An intelligent, tough dog, the Airedale terrier tolerates pets it grows up with and generally gets along well with other dogs and children.
The Airedale Terrier is known as the "king of terriers" partly for his size.
Male: 44-50 lbs.
Female: 40-47 lbs.
Height at Withers:
Male: 23 in.
Female: 22 in.
Exercise Requirements: >40 minutes/day
Energy Level: Very energetic
Longevity Range: 10-13 yrs.
Tendency to Drool: Low Tendency to Snore: Low
Tendency to Bark: Moderate
Tendency to Dig: High Social/Attention Needs: High
Badger, otter hunting
Characteristics: Double coat, hard coat, wiry
Colors: Tan with black or grizzle saddle
Overall Grooming Needs: Moderate
AKC Classification: Terrier
UKC Classification: Terrier
The Airedale Terrier is known as the "king of terriers" partly for his size. They range in height about 23 inches and in weight from 45 pounds for a small female, to 70 pounds for a large male (20 to 32 kilograms).
The Airedale has a classic terrier head with virtually no stop (forehead), v-shaped ears tipped over and a straight back with an erect docked tail. The outline is quite square and these dogs are sturdy.
Coloring for the Airedale is black and tan, with a classic terrier coat of dense, harsh hair with a softer undercoat. A grown out coat will look almost curly. The coat and color stay sharpest with hand stripping of the dead hair. Pet Airedales that are clipped may appear gray and tan.
The blending of hound and terrier has softened the personality of the Airedale a bit. These are still tough dogs but usually get along better with other dogs than many of the terrier breeds. Airedales are tolerant of other pets they are raised with and generally get along well with children, though they can be a bit rambunctious for small children.
Airedales are somewhat aloof to strangers at first, and need early socialization and training. Airedales are very intelligent dogs, but have a bit of stubbornness or independence. They require a firm, but gentle hand from early puppyhood. Most Airedales are not big barkers, but true to their terrier heritage they can be serious diggers and chewers. Airedales need human interaction to be happy.
Airedale terriers can vary greatly from being quite finicky eaters to being prone to obesity. This breed is active and needs plenty of daily, regular exercise. Combining training with exercise is often a good move as Airedales thrive on mental and physical stimulation. Airedales tend to live about 12 years.
You can count on your Airedale to sound an alarm for danger and he will have the courage to back up that alarm. They can be quite protective of their families, especially small children. Early socialization is important. Airedales can be quite stoic, and owners must be cautioned to be aware of any injuries.
Grooming can vary quite a bit. Keeping an Airedale in show coat requires skillful hand stripping every couple of months. Most pet owners elect to go with clipping the curly coat down once or twice yearly. With the clipped coat, a quick brushing once or twice weekly is adequate.

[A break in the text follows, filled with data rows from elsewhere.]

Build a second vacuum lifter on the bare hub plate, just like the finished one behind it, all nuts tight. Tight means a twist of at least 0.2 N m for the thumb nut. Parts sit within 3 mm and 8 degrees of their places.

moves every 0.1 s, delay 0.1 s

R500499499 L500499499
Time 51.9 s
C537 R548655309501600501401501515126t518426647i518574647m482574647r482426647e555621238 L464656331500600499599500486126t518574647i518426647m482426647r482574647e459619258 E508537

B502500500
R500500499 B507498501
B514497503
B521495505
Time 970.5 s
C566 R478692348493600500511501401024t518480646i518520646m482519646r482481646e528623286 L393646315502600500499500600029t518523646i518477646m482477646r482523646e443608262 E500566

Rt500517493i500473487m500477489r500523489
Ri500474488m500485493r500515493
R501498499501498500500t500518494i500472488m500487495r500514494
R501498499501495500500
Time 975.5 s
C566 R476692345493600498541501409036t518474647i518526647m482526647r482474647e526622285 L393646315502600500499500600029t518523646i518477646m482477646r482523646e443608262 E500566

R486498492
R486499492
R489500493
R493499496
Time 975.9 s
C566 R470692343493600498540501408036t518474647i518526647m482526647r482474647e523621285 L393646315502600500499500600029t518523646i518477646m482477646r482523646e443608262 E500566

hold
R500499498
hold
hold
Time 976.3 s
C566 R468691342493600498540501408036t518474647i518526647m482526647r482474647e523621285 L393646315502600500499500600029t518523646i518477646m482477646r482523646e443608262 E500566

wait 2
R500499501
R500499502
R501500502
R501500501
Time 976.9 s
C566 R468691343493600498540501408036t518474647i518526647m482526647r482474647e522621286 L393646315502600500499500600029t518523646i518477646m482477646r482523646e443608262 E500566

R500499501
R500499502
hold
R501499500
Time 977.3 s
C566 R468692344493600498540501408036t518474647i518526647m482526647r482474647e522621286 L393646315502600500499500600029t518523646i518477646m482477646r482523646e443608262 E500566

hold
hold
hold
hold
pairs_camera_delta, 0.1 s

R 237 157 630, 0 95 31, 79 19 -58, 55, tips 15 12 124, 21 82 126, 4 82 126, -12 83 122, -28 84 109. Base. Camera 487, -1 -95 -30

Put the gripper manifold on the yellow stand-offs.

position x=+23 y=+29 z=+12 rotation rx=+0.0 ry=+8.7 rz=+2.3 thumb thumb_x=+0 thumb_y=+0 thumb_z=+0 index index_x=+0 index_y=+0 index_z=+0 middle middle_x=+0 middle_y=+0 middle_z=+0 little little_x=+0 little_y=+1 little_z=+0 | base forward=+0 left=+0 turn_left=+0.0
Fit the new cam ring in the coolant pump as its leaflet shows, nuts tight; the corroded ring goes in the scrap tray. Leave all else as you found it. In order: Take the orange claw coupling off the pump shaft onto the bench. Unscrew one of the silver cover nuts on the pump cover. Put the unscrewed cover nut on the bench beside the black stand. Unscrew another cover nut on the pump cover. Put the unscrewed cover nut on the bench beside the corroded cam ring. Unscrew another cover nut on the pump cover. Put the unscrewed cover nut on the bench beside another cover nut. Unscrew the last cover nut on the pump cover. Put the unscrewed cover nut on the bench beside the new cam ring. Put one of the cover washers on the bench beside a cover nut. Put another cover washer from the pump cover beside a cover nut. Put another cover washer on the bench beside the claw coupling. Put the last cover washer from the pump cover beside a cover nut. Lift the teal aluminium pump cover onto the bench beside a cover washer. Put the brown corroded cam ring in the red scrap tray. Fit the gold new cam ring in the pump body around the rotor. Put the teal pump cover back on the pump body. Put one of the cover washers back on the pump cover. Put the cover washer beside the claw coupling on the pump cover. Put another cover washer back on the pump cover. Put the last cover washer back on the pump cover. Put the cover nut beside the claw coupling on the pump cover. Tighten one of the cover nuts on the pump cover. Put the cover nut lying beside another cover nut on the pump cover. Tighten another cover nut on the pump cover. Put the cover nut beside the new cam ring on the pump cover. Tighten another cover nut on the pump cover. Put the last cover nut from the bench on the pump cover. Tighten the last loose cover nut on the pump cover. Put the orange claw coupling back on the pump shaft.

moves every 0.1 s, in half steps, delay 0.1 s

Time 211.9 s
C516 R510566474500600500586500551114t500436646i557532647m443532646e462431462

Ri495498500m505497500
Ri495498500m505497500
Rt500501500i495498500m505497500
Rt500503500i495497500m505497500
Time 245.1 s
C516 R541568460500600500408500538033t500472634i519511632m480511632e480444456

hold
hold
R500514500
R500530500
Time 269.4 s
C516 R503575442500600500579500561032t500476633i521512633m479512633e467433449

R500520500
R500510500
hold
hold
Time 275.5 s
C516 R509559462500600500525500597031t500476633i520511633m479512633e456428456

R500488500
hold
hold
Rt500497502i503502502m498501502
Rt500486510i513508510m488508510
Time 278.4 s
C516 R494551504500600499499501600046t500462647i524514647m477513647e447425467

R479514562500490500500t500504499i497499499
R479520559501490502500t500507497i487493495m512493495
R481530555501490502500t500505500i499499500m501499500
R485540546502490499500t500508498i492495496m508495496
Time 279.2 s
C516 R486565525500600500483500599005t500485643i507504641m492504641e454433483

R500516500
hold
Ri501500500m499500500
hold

The Airedale terrier traces its ancestry back with many of the other terriers to the extinct black and tan terrier. These feisty dogs were bred to hunt vermin of any size or shape. They were somewhat lacking in scenting skills and swimming ability though, so in the 1800s near the area of the River Aire these terriers were crossed with otter hounds to create the "king of terriers": the Airedale terrier.
Probably some crosses were made with Irish and bull terriers as well to help create this tough, good-sized hunter. Airedales not only hunt vermin, but have been successfully used on large game and as defense and security dogs. Most American Airedales trace their ancestry back to CH Master Briar, a British dog brought over to the United States near the turn of the century.
Airedales can still be seen today working as hunting dogs for both large and small game, in police work, and as wonderful family companions. Airedales are seen in agility and obedience competitions as well.